Table 3 Diagnostic performance of the convolutional neural network computer-aided detection system compared to bronchoscopist.
Figure 3
figure 3

Accuracy for each case. For each case, when the ratio of images estimated to be correct was 50% or more, it was judged to be correct. When the endobronchial ultrasound visualization was adjacent to case, the graph showed a sprite pattern.

Table 4 Comparison of accuracy between the CNN-CAD model and four bronchoscopists.

Visualization was performed using gradient-weighted class activation mapping. The regions of interest (malignant lesions) by CNN were visualized in red, and the regions of interest (benign lesions) were visualized in blue (Fig. 4).

Figure 4
figure 4

Visualization techniques; Gradient-weighted Class Activation Mapping. Areas suspected of being malignant are shown in red and areas suspected to be benign in blue.

Discussion

Our CNN-CAD system differentiated lung cancer from benign lung lesions with an accuracy of 83.4% in the independent test dataset. Furthermore, in a case-by-case analysis, the CNN-CAD system achieved a sensitivity of 100%. To the best of our knowledge, this is the first study to report the efficacy of the CNN-CAD system in distinguishing lung cancer from EBUS images.

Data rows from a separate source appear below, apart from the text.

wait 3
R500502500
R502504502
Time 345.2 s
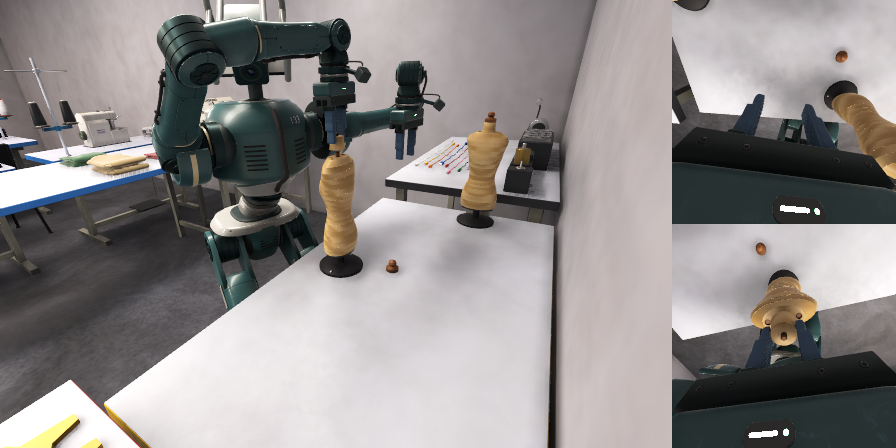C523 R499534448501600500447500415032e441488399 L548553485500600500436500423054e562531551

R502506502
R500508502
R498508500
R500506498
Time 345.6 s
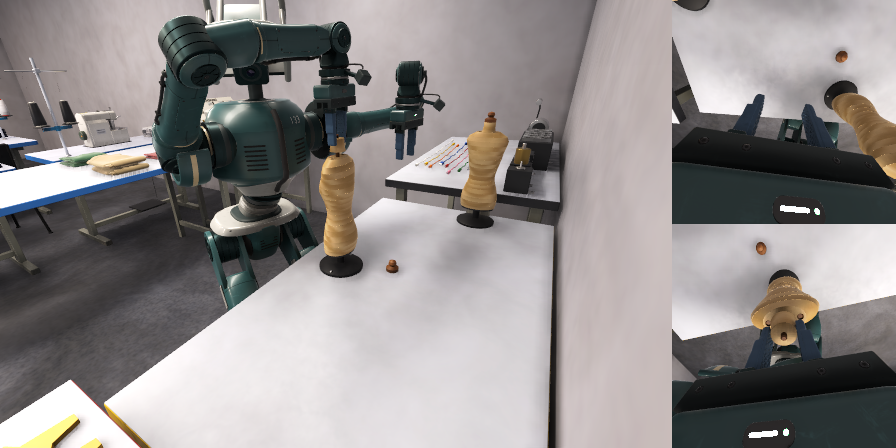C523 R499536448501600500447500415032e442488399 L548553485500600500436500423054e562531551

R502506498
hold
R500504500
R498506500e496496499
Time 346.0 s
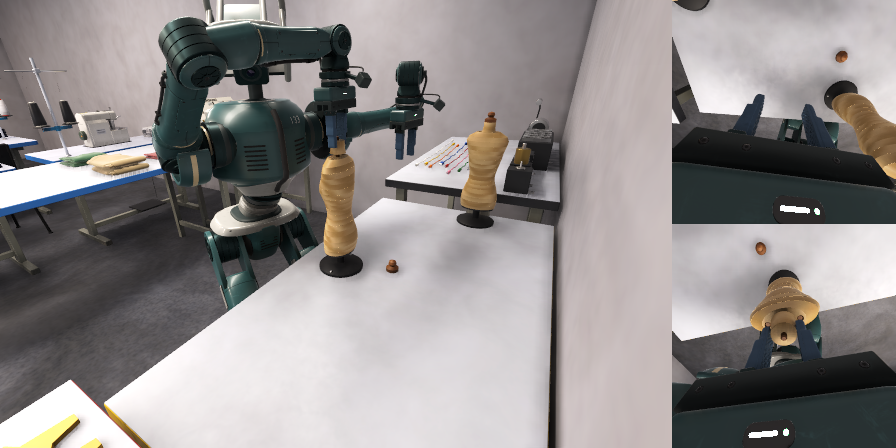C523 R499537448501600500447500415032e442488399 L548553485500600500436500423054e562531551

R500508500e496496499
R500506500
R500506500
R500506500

The findings obtained by EBUS show the positional relationship between the ultrasonic probe and the lesion, and these positions are roughly divided into three patterns: within (lesion visualized all around), adjacent to (visualized adjacent to the core lesion), and invisible (lesion not visualized at all). The diagnosis rate differs depending on this positional relationship, and if the tumor cannot be physically reached by the biopsy device, tissue cannot be collected and the diagnosis rate drops to approximately 60% or less1,2,3. This study included adjacent to cases for both learning and testing datasets (Fig. 2). An accuracy of 83.4% was demonstrated, which points towards a room for improvement, but the technique may be useful in the cases where the EBUS probe is adjacent to the lesion.

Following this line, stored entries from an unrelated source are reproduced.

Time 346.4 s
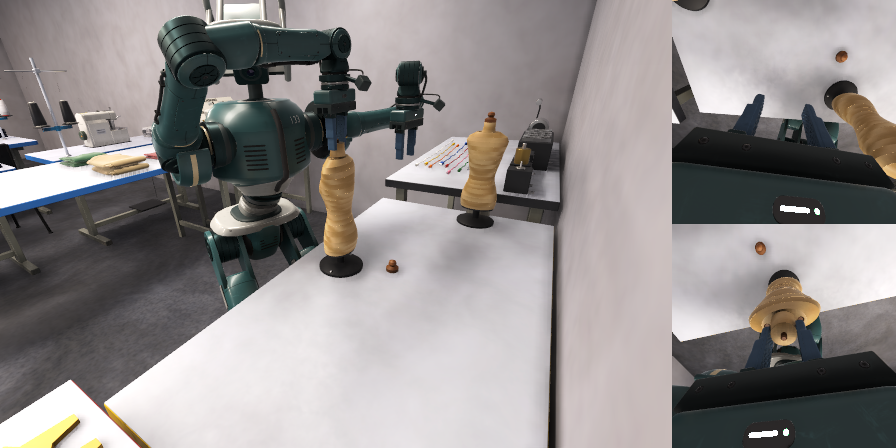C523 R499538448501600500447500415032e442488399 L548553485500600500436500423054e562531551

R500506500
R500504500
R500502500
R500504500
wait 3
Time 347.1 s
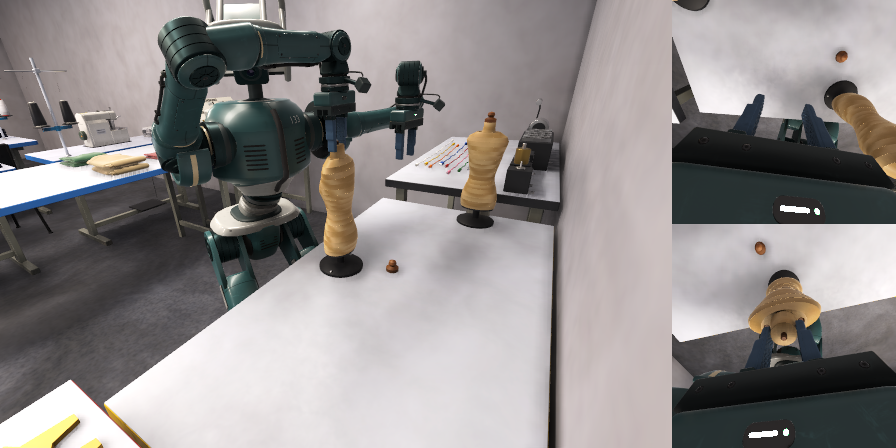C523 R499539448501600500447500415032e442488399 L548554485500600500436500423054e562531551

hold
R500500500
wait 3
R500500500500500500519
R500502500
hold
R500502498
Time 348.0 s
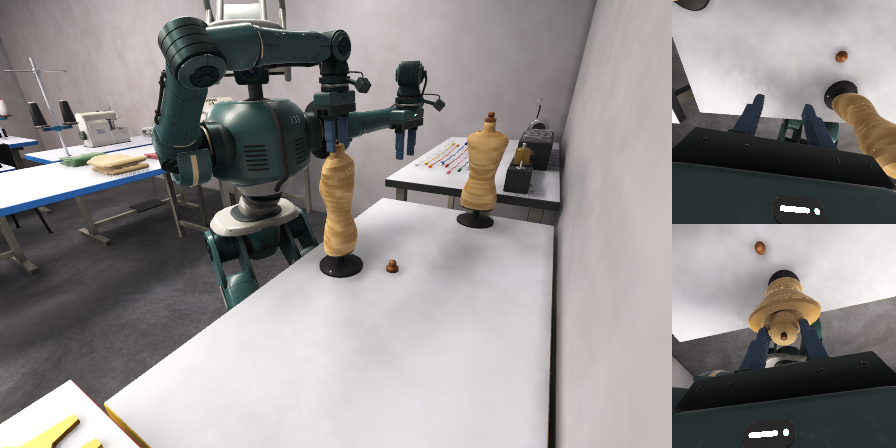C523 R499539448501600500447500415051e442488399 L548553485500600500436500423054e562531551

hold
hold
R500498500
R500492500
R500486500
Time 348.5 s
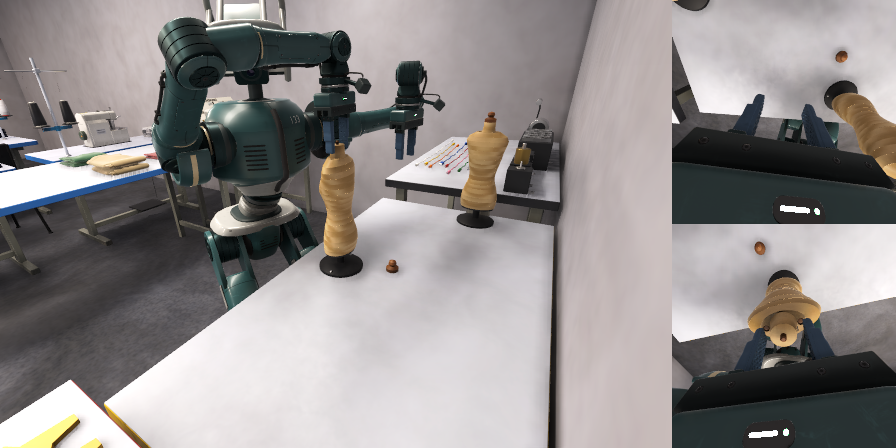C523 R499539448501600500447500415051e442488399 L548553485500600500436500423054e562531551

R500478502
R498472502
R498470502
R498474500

Regarding the use of ultrasound images in bronchoscopy, it has been reported that convex probe endobronchial ultrasound sonographic images are useful. In a previous study10, a deep learning model was used to determine whether the mediastinal lymph nodes were benign or malignant. The accuracy was reported as 88.57%. Use of AI enables real-time diagnosis of a lesion, and if benign and malignant lesions can be distinguished based on the ultrasonic images, unnecessary biopsy can be avoided. We believe that diagnostic assistance using AI is useful not only for improving the accuracy of diagnosis but also for maintaining safety.

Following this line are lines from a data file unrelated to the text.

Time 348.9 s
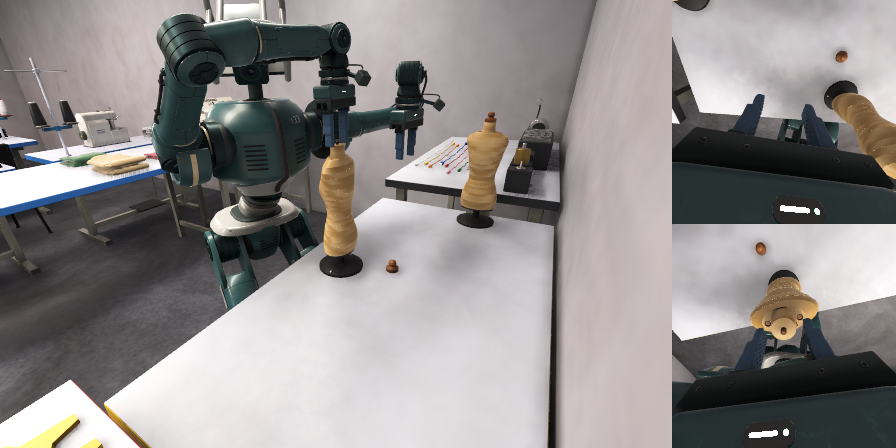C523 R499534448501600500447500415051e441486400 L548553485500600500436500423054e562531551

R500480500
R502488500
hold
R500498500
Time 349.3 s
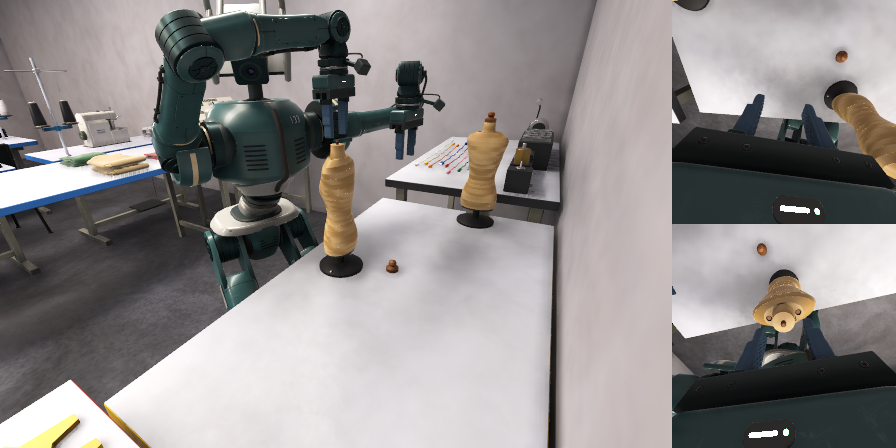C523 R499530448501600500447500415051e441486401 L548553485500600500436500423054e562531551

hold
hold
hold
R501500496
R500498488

Methods for distinguishing benign and malignant lesions by using EBUS, which were based on the internal structure of the lesion, have been reported in the literature. The focus was on internal echo, bronchial and vascular patency, and morphology of the hyperechoic region4. In this study, the visualization of CNN-CAD system suggests that AI pays attention not only to the internal structure but also to the edges. AI may reflect differences that are undetectable to the human eye, such as echo attenuation.

One limitation of this study is that it was an observational study conducted in a single facility. However, virtual bronchoscopic navigation11 or electromagnetic navigation bronchoscopy systems12,13 have emerged as a means of supporting biopsy-based diagnosis of peripheral pulmonary lesions. The existing technical differences between the various facilities are being equalized by using an image-guided system.

Another limitation of this study was the lack of data on benign diseases, which reduced the specificity of the obtained results. However, due to the nature of bronchoscopy itself, which deals mainly with malignancies, sensitivity takes precedence over specificity. As a multicenter study, it is also necessary to collect data on benign diseases. In the future, we aim to conduct studies to determine whether real-time evaluation of EBUS data during bronchoscopy can contribute to the diagnostic accuracy.

In conclusion, we can state that use of CNN-CAD system for diagnosing peripheral pulmonary lesions aids in the accurate diagnosis of lung cancer.